Nei giorni 5, 6 e 7 giugno si è tenuta a Roma, presso la sede della FAO la settima assemblea plenaria della Global Soil Partnership (GSP). 
L’impressione generale che si è potuta ricavare dallo svolgimento dei lavori è stata molto positiva per il grandissimo fermento che la FAO è riuscita a generare sul tema del suolo e della sua protezione. Di anno in anno si percepisce l’accrescersi della consapevolezza sull’importanza del suolo per la vita sulla terra da parte di un numero sempre maggiore di Paesi, l’entusiasmo dei Paesi in via di sviluppo è coinvolgente, stimolante la dinamicità di altri Paesi che sono riusciti in qualche anno a realizzare progetti di potenziamento delle loro infrastrutture a supporto del suolo, fino alla istituzione, come nel caso della Tailandia, di un Centro di ricerca con più di 100 ricercatori dedicato al suolo per garantire un filo diretto con la GSP. I Paesi dell’U.E. più inerti, probabilmente perché molto più consolidati nella loro conoscenza sulla materia e quindi più restii ad accettare strategie politiche diverse.
Sono state illustrate da parte del Segretariato della GSP, dell’International Techical Panel (ITPS), dei Coordinatori dei Partenariati Regionali e dei Coordinatori dei Pilastri tutte le attività svolte nel corso dell’ultimo anno (giugno 2018-giugno 2019).
E’ stata illustrata una consistente mole di attività e di iniziative che a tutti i livelli sono state portate avanti da un numero sempre crescente di istituzioni che aderisce al partenariato diffondendo la cultura sul suolo a 360° fino a raggiungere la popolazione.

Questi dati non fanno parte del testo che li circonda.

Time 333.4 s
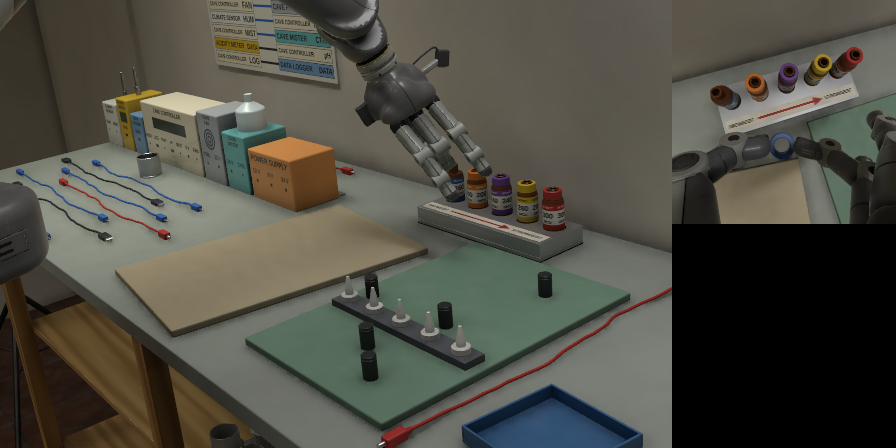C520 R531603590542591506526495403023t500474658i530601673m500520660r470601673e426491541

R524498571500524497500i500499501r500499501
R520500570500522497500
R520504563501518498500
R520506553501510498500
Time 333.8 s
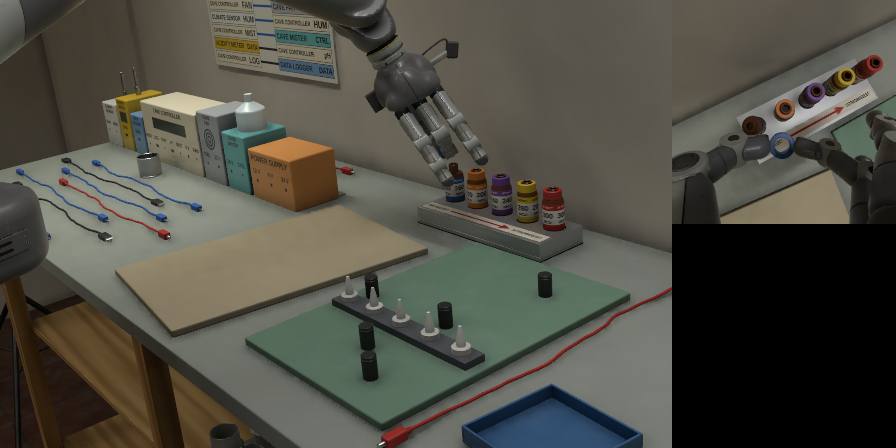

Il segretariato ha sottolineato l’importanza strategica che hanno avuto nell’implementazione delle attività le alleanze nazionali che si sono andate costituendo nel tempo, solo 9 a livello mondiale e 2 a livello euro-asiatico. L’Italia è una di queste. Si è fatto esplicito invito a tutti i Governi di dotarsi di una alleanza nazionale per facilitare il flusso di informazioni dal partenariato globale a quello regionale verso quello nazionale.
E’ stata ribadita l’importanza del National Focal Point per garantire il flusso delle informazioni, non tutti i Paesi aderenti si sono dotati di un NFP, ed anche là dove sono stati nominati, in alcuni casi non interagiscono con il Segretariato.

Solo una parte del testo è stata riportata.